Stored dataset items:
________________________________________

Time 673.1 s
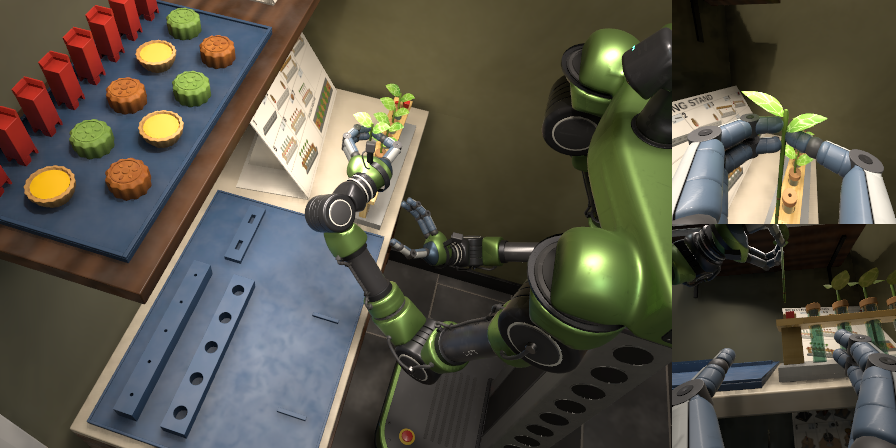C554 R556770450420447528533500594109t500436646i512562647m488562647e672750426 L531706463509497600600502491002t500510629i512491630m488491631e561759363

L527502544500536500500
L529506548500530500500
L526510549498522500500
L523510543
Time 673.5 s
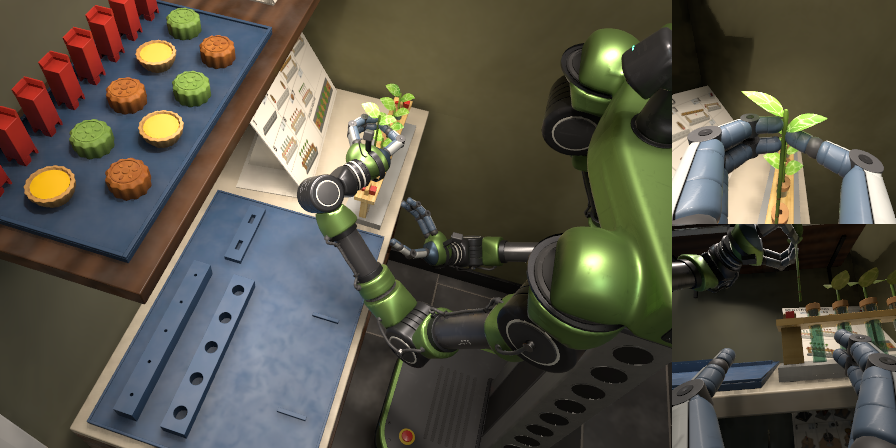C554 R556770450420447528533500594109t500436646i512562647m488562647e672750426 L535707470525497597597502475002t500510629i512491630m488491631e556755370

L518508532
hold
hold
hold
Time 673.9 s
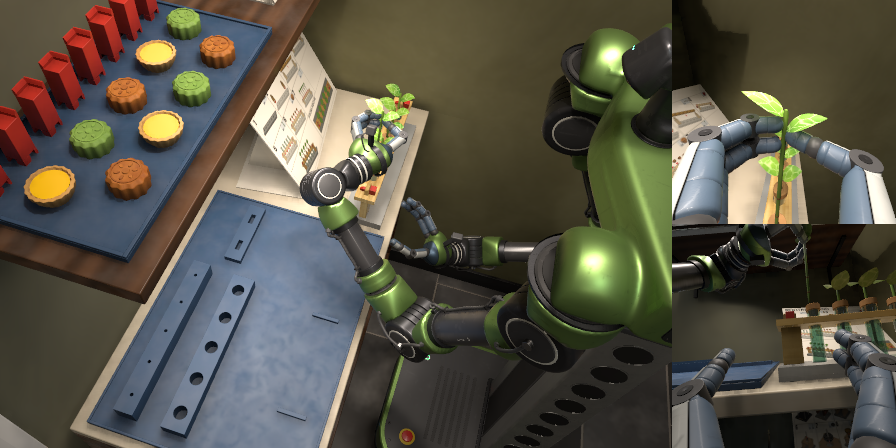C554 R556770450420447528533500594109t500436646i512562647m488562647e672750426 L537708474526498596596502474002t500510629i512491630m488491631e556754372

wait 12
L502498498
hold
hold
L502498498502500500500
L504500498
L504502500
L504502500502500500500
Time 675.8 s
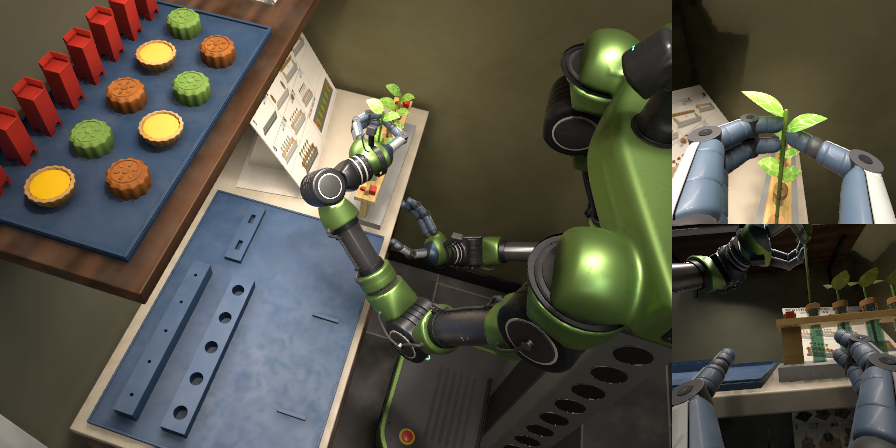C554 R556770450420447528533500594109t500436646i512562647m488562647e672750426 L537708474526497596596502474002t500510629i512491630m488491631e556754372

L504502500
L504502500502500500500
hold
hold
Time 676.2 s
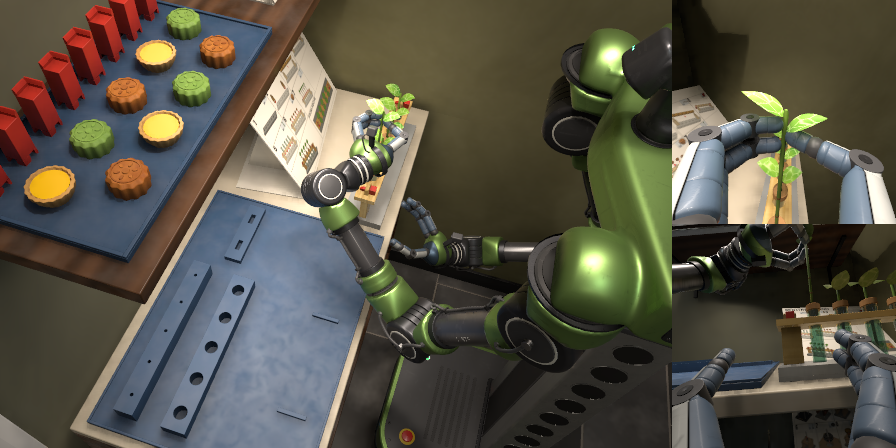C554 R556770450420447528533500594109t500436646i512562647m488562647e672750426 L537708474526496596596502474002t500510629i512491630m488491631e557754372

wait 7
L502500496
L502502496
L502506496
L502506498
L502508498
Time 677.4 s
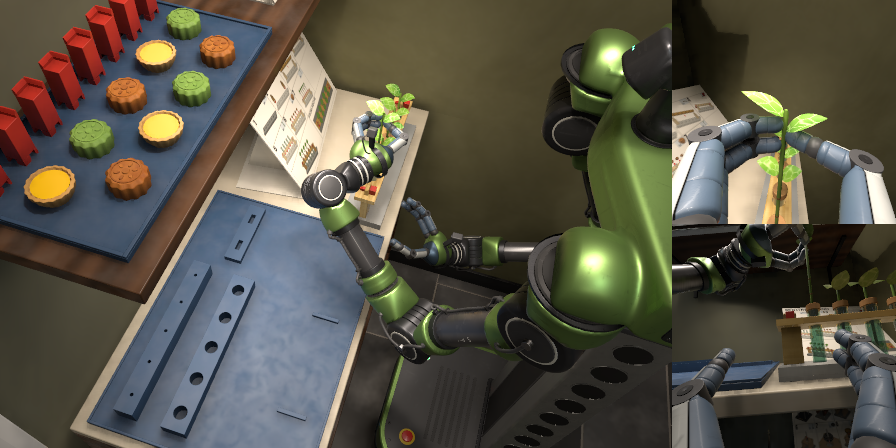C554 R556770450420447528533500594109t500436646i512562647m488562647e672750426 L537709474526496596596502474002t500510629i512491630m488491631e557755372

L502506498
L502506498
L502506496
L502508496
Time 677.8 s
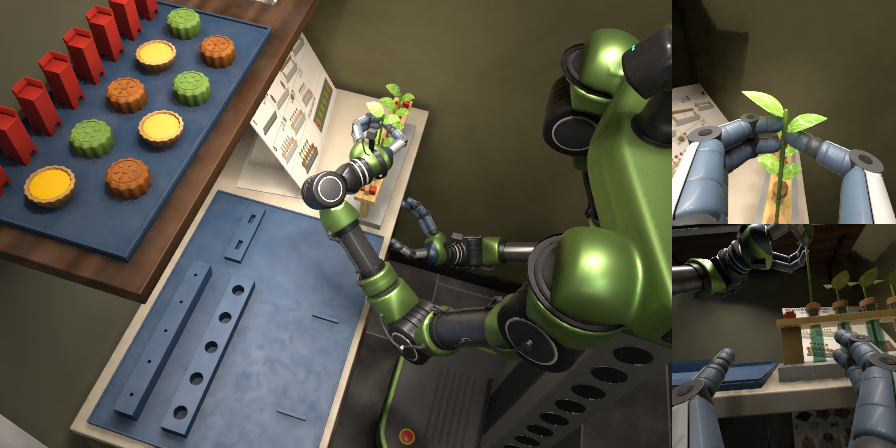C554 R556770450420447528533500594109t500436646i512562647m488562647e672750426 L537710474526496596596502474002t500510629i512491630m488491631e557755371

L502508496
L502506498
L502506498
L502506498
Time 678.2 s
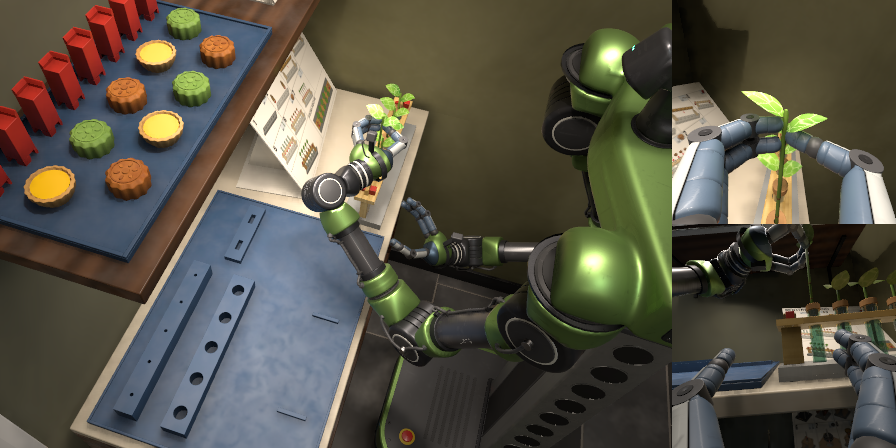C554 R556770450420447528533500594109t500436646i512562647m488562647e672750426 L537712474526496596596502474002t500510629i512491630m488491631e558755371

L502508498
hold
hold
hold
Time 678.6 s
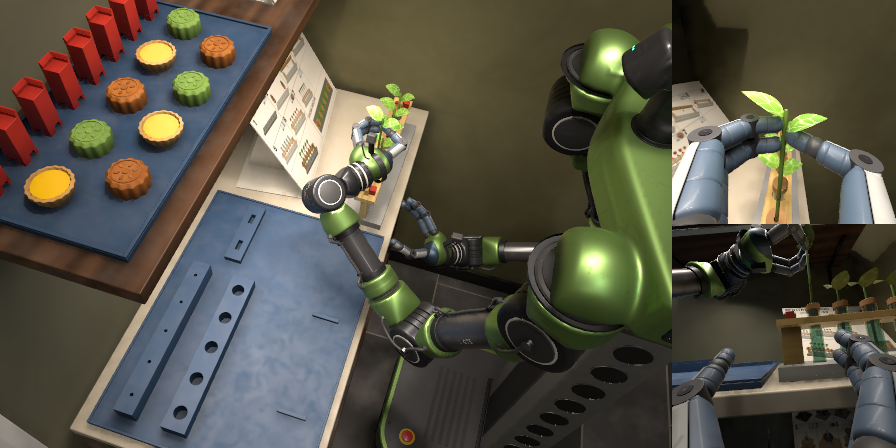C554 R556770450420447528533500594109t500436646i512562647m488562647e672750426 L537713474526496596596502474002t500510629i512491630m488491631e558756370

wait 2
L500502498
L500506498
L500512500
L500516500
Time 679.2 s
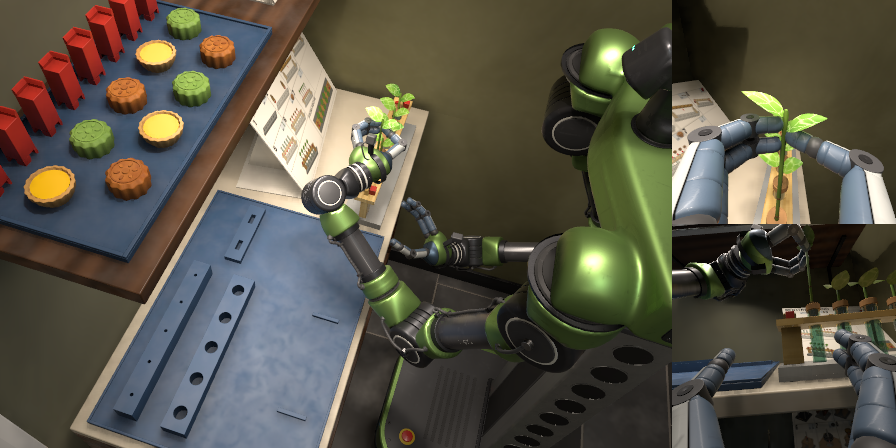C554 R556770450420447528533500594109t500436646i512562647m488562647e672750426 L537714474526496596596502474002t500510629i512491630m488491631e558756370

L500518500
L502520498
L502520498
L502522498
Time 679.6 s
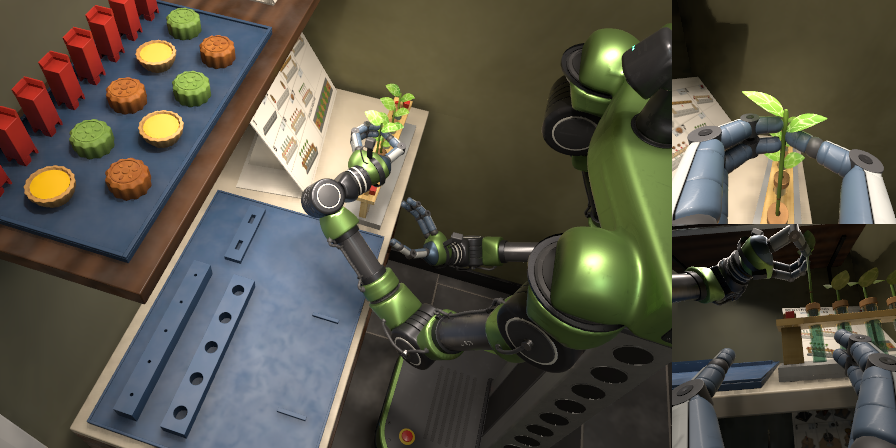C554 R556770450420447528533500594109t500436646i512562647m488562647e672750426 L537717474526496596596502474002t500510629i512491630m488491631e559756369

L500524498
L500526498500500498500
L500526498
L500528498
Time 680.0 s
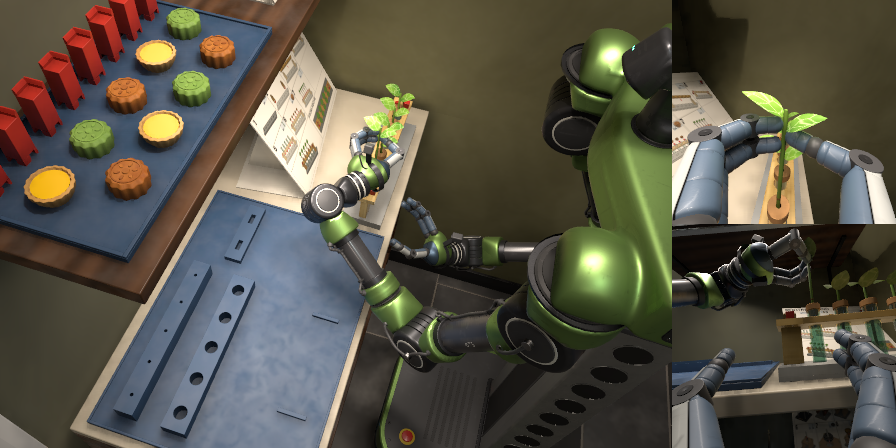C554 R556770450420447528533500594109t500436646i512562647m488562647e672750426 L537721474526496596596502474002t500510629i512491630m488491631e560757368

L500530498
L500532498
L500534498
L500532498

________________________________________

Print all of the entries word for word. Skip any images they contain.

Time 673.1 s
C554 R556770450420447528533500594109t500436646i512562647m488562647e672750426 L531706463509497600600502491002t500510629i512491630m488491631e561759363

L527502544500536500500
L529506548500530500500
L526510549498522500500
L523510543
Time 673.5 s
C554 R556770450420447528533500594109t500436646i512562647m488562647e672750426 L535707470525497597597502475002t500510629i512491630m488491631e556755370

L518508532
hold
hold
hold
Time 673.9 s
C554 R556770450420447528533500594109t500436646i512562647m488562647e672750426 L537708474526498596596502474002t500510629i512491630m488491631e556754372

wait 12
L502498498
hold
hold
L502498498502500500500
L504500498
L504502500
L504502500502500500500
Time 675.8 s
C554 R556770450420447528533500594109t500436646i512562647m488562647e672750426 L537708474526497596596502474002t500510629i512491630m488491631e556754372

L504502500
L504502500502500500500
hold
hold
Time 676.2 s
C554 R556770450420447528533500594109t500436646i512562647m488562647e672750426 L537708474526496596596502474002t500510629i512491630m488491631e557754372

wait 7
L502500496
L502502496
L502506496
L502506498
L502508498
Time 677.4 s
C554 R556770450420447528533500594109t500436646i512562647m488562647e672750426 L537709474526496596596502474002t500510629i512491630m488491631e557755372

L502506498
L502506498
L502506496
L502508496
Time 677.8 s
C554 R556770450420447528533500594109t500436646i512562647m488562647e672750426 L537710474526496596596502474002t500510629i512491630m488491631e557755371

L502508496
L502506498
L502506498
L502506498
Time 678.2 s
C554 R556770450420447528533500594109t500436646i512562647m488562647e672750426 L537712474526496596596502474002t500510629i512491630m488491631e558755371

L502508498
hold
hold
hold
Time 678.6 s
C554 R556770450420447528533500594109t500436646i512562647m488562647e672750426 L537713474526496596596502474002t500510629i512491630m488491631e558756370

wait 2
L500502498
L500506498
L500512500
L500516500
Time 679.2 s
C554 R556770450420447528533500594109t500436646i512562647m488562647e672750426 L537714474526496596596502474002t500510629i512491630m488491631e558756370

L500518500
L502520498
L502520498
L502522498
Time 679.6 s
C554 R556770450420447528533500594109t500436646i512562647m488562647e672750426 L537717474526496596596502474002t500510629i512491630m488491631e559756369

L500524498
L500526498500500498500
L500526498
L500528498
Time 680.0 s
C554 R556770450420447528533500594109t500436646i512562647m488562647e672750426 L537721474526496596596502474002t500510629i512491630m488491631e560757368

L500530498
L500532498
L500534498
L500532498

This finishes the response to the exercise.